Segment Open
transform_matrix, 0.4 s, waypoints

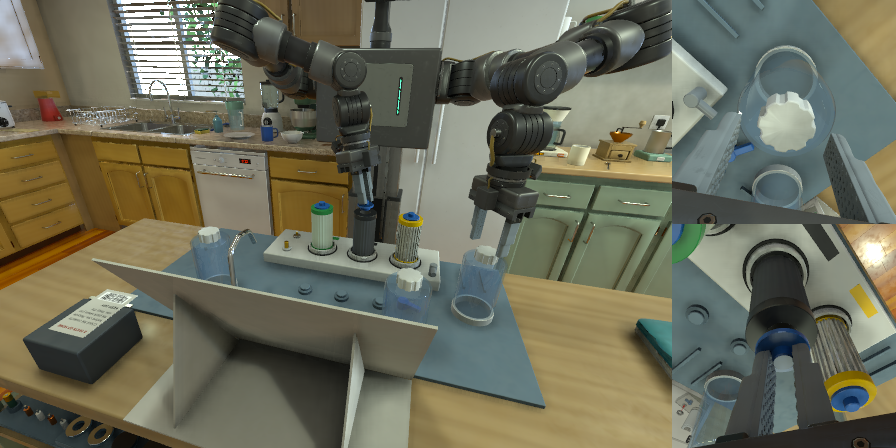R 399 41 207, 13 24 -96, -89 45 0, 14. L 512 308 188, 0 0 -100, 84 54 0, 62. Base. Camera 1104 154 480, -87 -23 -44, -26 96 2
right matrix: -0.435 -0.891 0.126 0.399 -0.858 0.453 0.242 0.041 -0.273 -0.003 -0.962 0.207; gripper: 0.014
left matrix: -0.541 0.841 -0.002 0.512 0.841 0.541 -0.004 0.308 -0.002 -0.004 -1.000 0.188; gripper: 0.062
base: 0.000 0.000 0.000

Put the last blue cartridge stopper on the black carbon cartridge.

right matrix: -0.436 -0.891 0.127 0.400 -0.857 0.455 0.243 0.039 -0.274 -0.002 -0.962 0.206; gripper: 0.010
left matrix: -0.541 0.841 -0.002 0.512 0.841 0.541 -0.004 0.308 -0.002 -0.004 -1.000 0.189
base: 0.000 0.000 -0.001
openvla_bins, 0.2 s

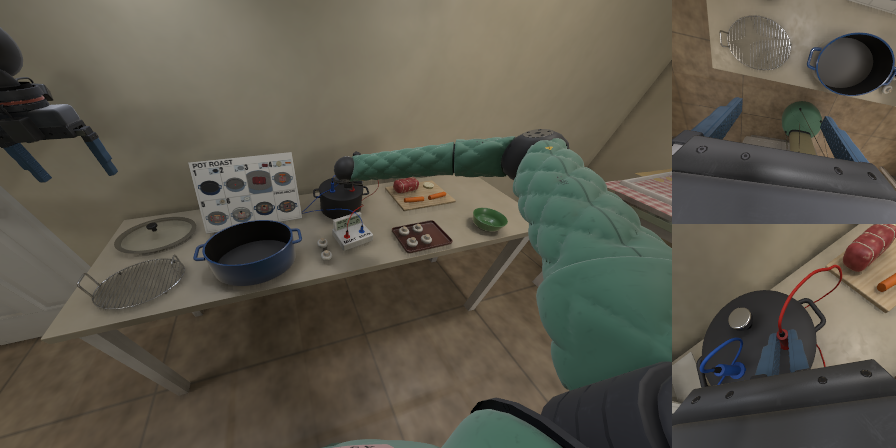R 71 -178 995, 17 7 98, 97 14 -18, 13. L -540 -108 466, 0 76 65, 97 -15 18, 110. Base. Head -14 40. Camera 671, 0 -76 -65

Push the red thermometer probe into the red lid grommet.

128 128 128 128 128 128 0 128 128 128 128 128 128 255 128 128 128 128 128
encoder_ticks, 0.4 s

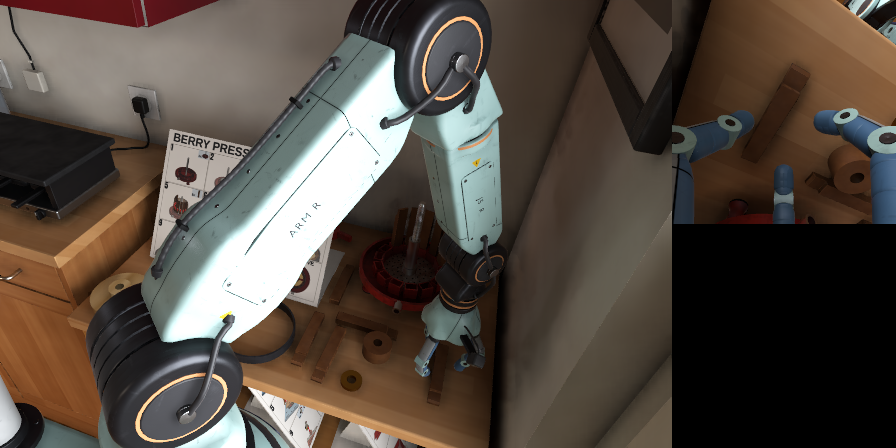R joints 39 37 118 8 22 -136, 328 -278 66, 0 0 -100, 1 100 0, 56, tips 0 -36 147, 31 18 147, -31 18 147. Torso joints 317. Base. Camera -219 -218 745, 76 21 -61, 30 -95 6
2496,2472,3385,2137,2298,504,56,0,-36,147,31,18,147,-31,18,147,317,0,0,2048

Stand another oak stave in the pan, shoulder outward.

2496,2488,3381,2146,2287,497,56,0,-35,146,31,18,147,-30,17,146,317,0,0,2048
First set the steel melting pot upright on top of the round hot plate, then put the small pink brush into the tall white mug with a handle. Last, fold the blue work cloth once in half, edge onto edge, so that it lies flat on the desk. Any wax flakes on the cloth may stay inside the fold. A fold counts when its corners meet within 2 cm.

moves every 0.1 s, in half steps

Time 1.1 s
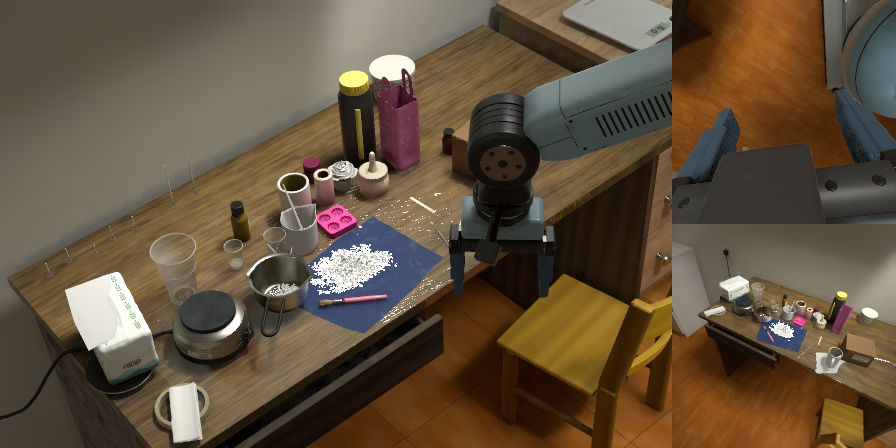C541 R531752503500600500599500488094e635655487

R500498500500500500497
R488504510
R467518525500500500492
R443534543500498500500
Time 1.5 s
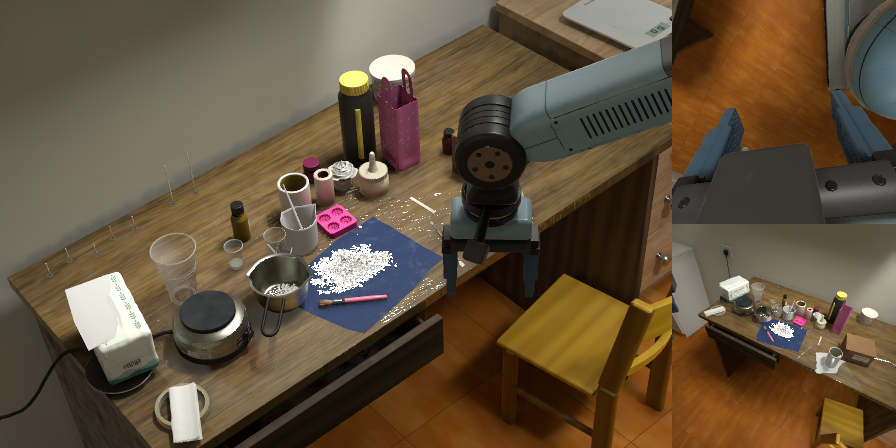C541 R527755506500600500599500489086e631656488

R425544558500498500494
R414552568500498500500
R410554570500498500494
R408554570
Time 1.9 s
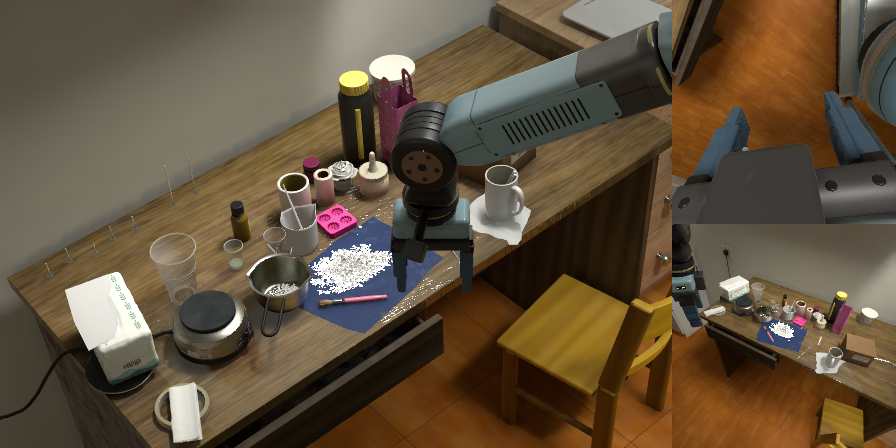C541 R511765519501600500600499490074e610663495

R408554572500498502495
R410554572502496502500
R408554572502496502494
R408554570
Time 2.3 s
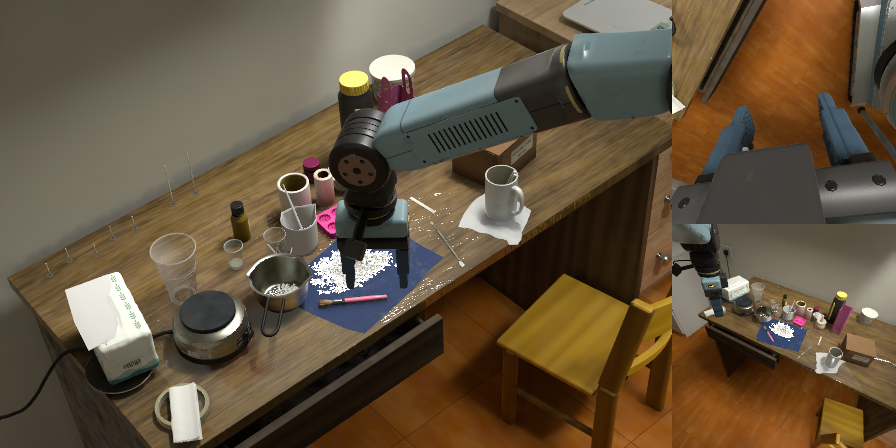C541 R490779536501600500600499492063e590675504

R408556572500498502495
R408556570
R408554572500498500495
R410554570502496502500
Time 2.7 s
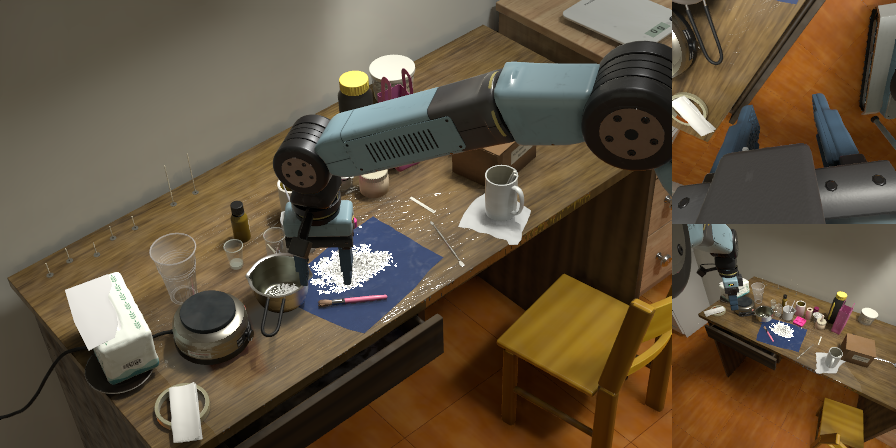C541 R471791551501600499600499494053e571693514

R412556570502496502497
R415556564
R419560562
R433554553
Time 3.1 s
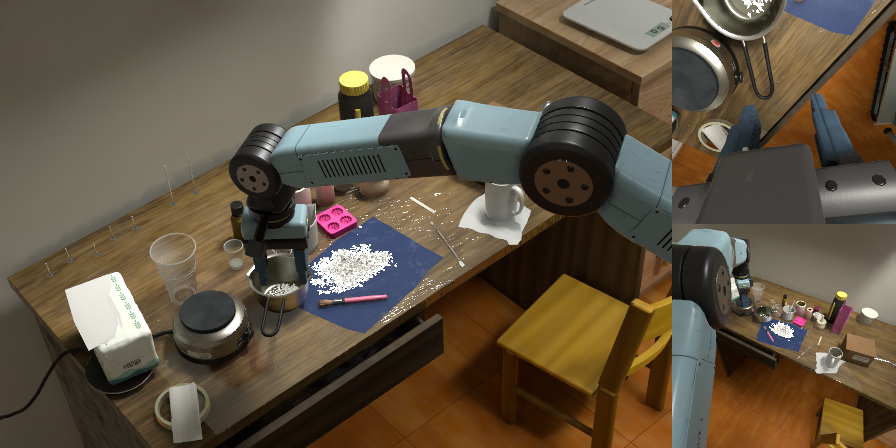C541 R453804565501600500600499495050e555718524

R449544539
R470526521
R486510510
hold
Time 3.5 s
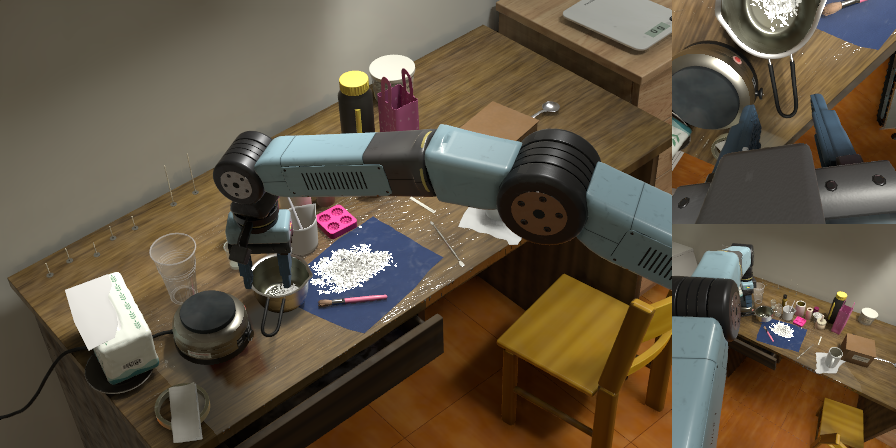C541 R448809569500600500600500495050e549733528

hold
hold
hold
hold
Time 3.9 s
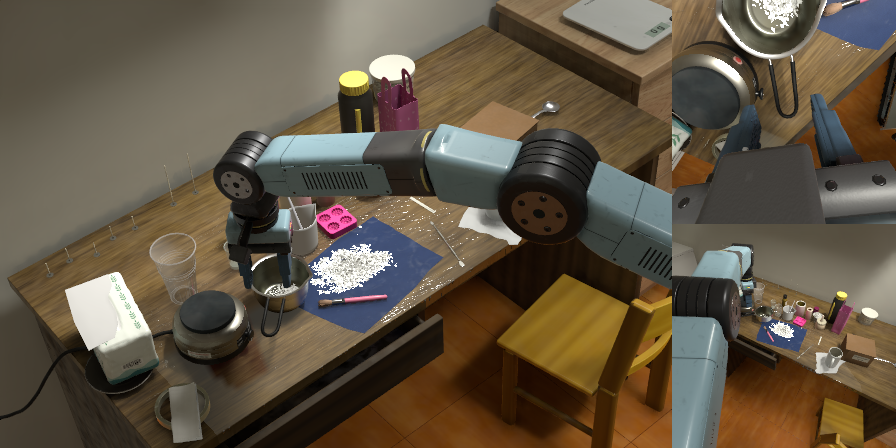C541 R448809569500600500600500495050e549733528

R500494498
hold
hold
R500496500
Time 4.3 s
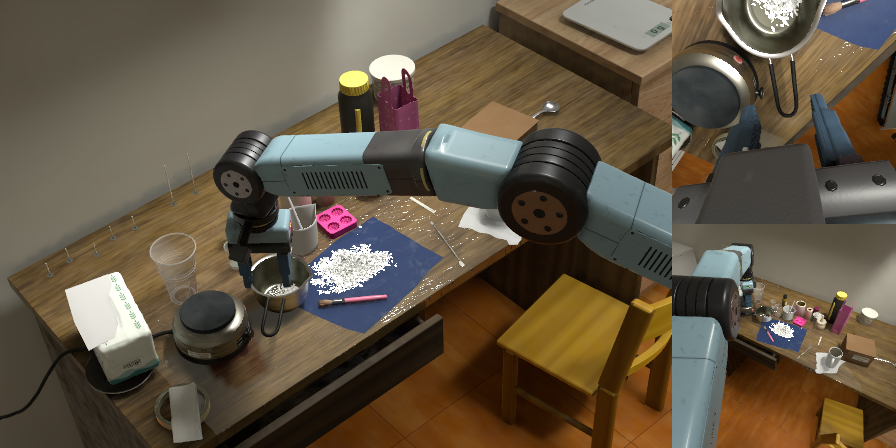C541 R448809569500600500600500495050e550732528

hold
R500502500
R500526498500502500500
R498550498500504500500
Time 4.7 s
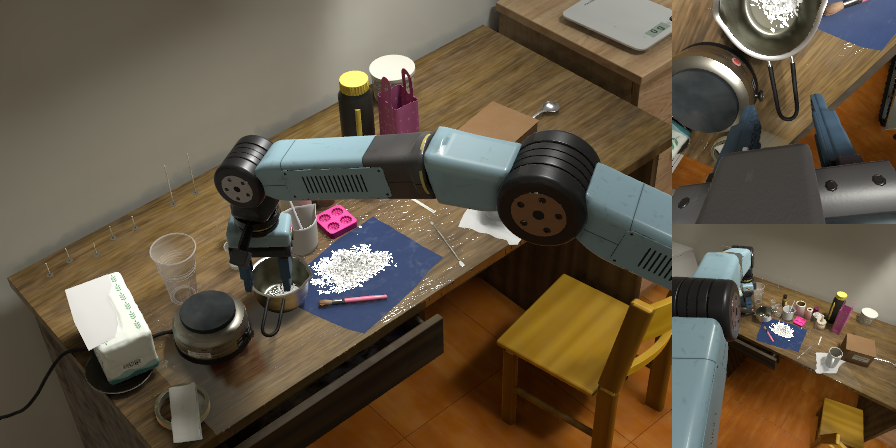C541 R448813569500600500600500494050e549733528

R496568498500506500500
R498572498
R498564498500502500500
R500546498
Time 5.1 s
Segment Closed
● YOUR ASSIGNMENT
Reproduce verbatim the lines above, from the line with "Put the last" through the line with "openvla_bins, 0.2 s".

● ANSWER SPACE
Put the last blue cartridge stopper on the black carbon cartridge.

right matrix: -0.436 -0.891 0.127 0.400 -0.857 0.455 0.243 0.039 -0.274 -0.002 -0.962 0.206; gripper: 0.010
left matrix: -0.541 0.841 -0.002 0.512 0.841 0.541 -0.004 0.308 -0.002 -0.004 -1.000 0.189
base: 0.000 0.000 -0.001
openvla_bins, 0.2 s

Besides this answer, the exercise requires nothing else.